I am a fan of off-grid trailers that move light and open up in all directions when camped. The new overland micro trailer from Addax is one such camping solution that thrives on the build quality and the success of the original Addax overland trailer designed for Jeep in 2022. The new guy is called the 2026 Basecamp V3 and is, as you’d expect from Addax, a robust and dependable trailer that rolls out with the option to install camping hardware when and where you need it.

Designed for adaptability in adventures with your Jeep, this co-branded trailer, by virtue of its construction, boasts military-grade toughness and typical off-roading ability. Jeep is synonymous with adventure. The owners of a Wrangler are those who live to push boundaries, and the Basecamp is one of the toughest, purpose-built outdoor trailers – designed to complement that lifestyle.

Designer: Addax

If you have been religiously following the coverage here on Yanko Design, you would have, from the frequency of our related coverage, figured out that heavy-duty expedition trailers are creating a market buzz. But the Addax Basecamp begs to differ from the crowd. Weighing 1800 pounds, the trailer features specialized suspension, tires, and chassis, specifically tailored for off-road travel and gear-hauling capacity. Thanks to its payload capacity of 1,450 lbs.
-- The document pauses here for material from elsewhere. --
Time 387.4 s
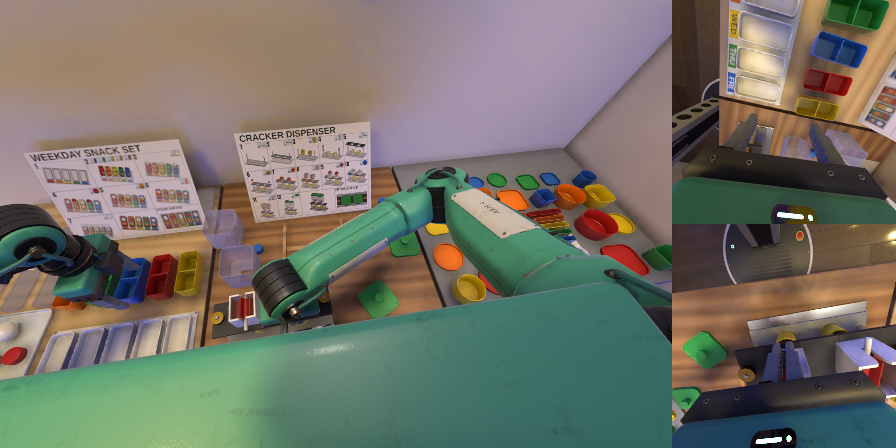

Jeep and Addax struck a partnership to share branding in the latter’s Gladiator trailer series. This collaboration also included Mopar for service and customer support. There’s still uncertainty if Basecamp is licensed under the partnership, but the branding definitely screams the obvious. Alongside the banding, 2026 Basecamp V3 features rugged construction, the company is famous for, including the steel-on-steel body, 3/16-inch steel chassis, and deep-lugged 29-inch tires.

The trailer with a 6 x 6-foot form factor has a 26-inch x 40-inch front removable deck for additional space. Talking of space, when docked, the camp with its pre-installed OVS 270-degree batwing awning and pull-outs can instantly create a livable basecamp at grounds beyond the campsites as well. The 22L water tank, a functional 7-foot pull-out kitchen with a sink and 53-liter sliding fridge, and four power outlets add to convenience.

The power support is managed by an onboard 100 amp-hour slimline battery. It can draw renewable power from an optional 220W solar panel and also comes with a 1500W inverter for backup. Addax, does not offer a sleeping area inside of the trailer, so an additional Centori Outdoors aluminum hard-shell rooftop tent comes preinstalled for sleeping arrangements. The incredibly feature-packed Basecamp is an embodiment of its name, which is further supported by both internal and external MOLLE panel shelves. The attachment points here also allow you to carry a range of accessories/gear you would want on the Jeep trip into the wilderness. Basecamp V3 in its barebones starts at $19,000.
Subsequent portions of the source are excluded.